One likely solution is to enhance our publication ecosystem to support the publication of valuable datasets along with their usage instructions. For instance, the Journal of Statistics and Data Science Education considers “Datasets and Stories” articles, which describe “the pedagogical uses of multivariate dataset(s)” [9]. Statistics in Biosciences now welcomes submissions of articles that present broadly useful new datasets and resources for statistical research and education (e.g., [10]). These resource articles are published as part of the journal’s “Case Studies and Practice Articles.” Embracing this new publication type will offer new opportunities for innovation. For example, as more datasets with well-annotated ground truth are published, they may be used to build a crowd-sourced benchmark data compendium for comparing different statistical methods developed for a common task. This would allow for a more robust and less biased assessment of different methods. Improved benchmarks, in turn, can more effectively guide method developers in identifying effective models, techniques, and optimal directions to improve their methods. The publication of data will also allow us to better recognize the vital contribution of those who worked hard on generating, collecting, cleaning, compiling, and annotating the data, thus helping to cultivate the expertise indispensable for the prosperity of the discipline.

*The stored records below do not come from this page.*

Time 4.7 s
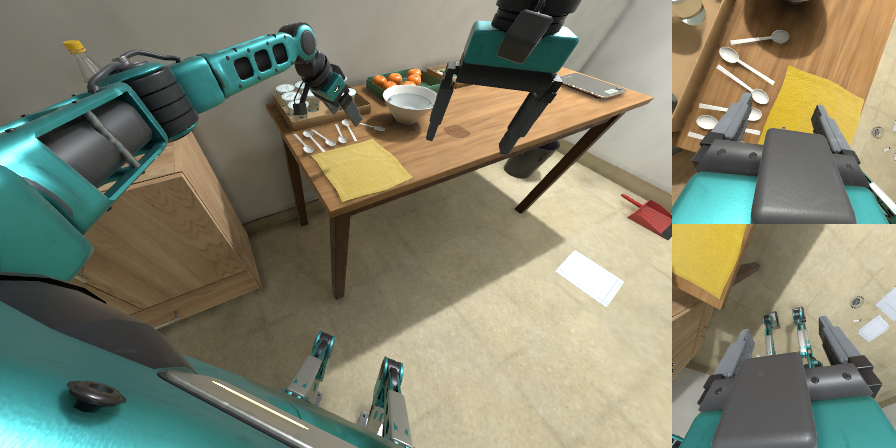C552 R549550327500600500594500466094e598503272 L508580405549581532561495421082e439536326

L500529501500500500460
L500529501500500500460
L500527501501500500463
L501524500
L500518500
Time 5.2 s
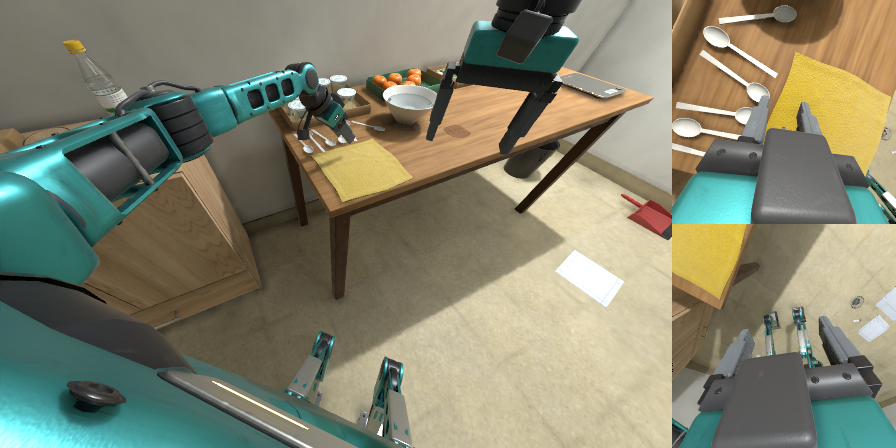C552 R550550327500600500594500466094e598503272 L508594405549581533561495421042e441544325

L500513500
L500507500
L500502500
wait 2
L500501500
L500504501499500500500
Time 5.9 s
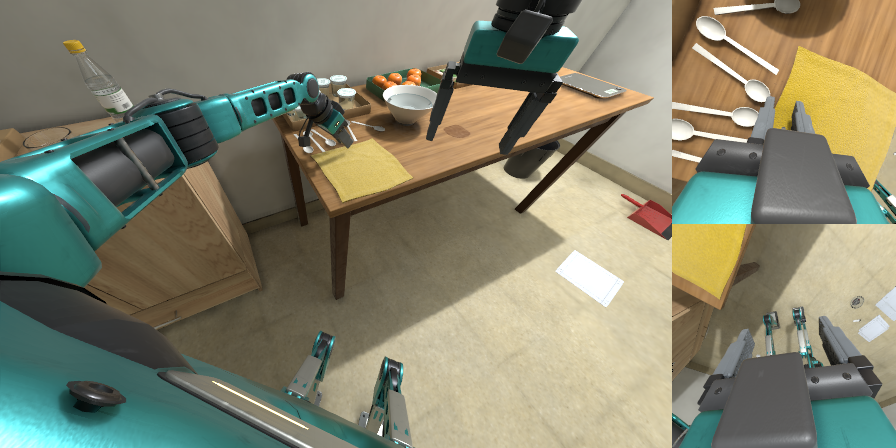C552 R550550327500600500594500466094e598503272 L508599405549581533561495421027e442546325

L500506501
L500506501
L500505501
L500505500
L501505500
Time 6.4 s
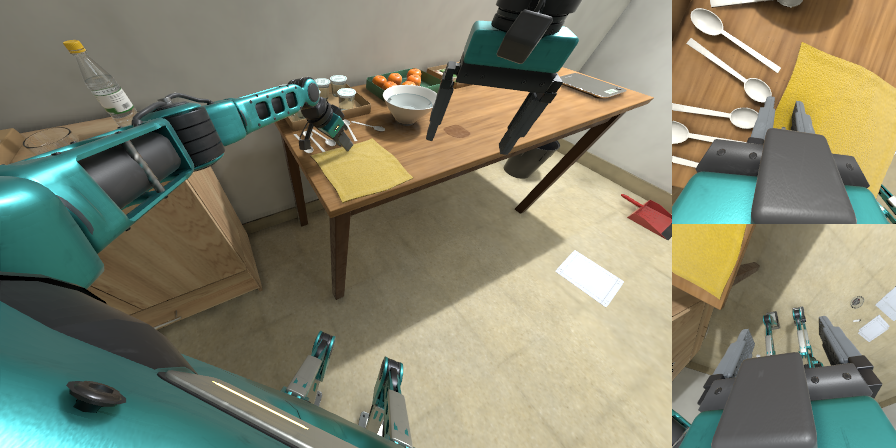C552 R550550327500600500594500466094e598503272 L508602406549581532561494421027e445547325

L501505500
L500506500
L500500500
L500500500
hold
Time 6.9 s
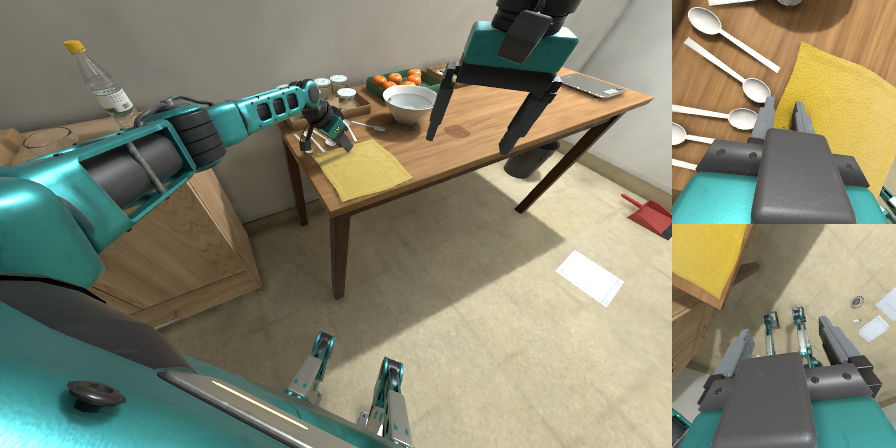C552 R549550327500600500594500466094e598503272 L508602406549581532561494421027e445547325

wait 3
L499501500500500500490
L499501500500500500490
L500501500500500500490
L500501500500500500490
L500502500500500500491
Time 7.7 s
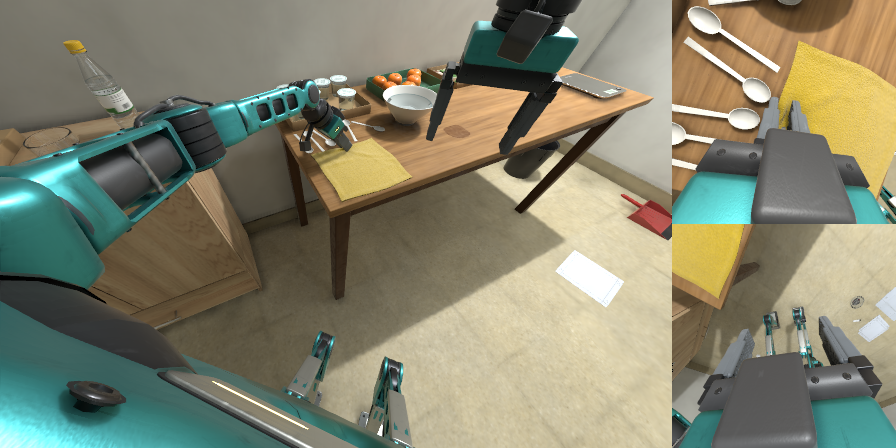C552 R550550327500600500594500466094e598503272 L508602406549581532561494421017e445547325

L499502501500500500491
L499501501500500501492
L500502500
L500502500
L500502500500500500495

Data is just one example of how we can strengthen our supply chain. Similarly, improved support for the other traditionally under-supported supply chain components is also crucial. Timely introduction of new problems and challenges emerging from science and technology to the statistical community, for instance, could help statisticians participate in and contribute to important scientific innovations in the first place. This could be facilitated by publishing commentaries or perspectives by those who work at the interface between statistics and domain sciences. Besides benchmark datasets, there are many other types of resources critical for statistical research, such as computational pipelines for method evaluation and educational materials for emerging topics. They can be naturally published as resource articles. By encouraging these new types of publications, we can create a more balanced publication ecosystem to support statistical innovation. There are various avenues to facilitate this process. One option is for the statistical community to consider establishing new specialized journals tailored for these emerging content types. Alternatively, recognizing that the creation of new journals may involve substantial time and resources, existing journals could incorporate new article types, allowing the community to capitalize on their established platforms for a swift response to emerging needs and opportunities. Regardless of the chosen approach, the success of these new publication types in statistical journals hinges on editors, reviewers, and authors embracing a more inclusive mindset. It is crucial to acknowledge the vital role and significant contributions of each component in our supply chain. Ultimately, the productivity of a supply chain is determined by its bottlenecks. To enhance the success of our discipline, we must ensure that there are no bottlenecks in our supply chain.